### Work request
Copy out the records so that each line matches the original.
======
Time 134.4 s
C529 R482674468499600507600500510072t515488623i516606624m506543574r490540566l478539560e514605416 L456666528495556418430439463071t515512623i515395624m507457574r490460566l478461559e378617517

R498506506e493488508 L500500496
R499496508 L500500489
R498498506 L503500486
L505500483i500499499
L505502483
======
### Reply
Time 134.4 s
C529 R482674468499600507600500510072t515488623i516606624m506543574r490540566l478539560e514605416 L456666528495556418430439463071t515512623i515395624m507457574r490460566l478461559e378617517

R498506506e493488508 L500500496
R499496508 L500500489
R498498506 L503500486
L505500483i500499499
L505502483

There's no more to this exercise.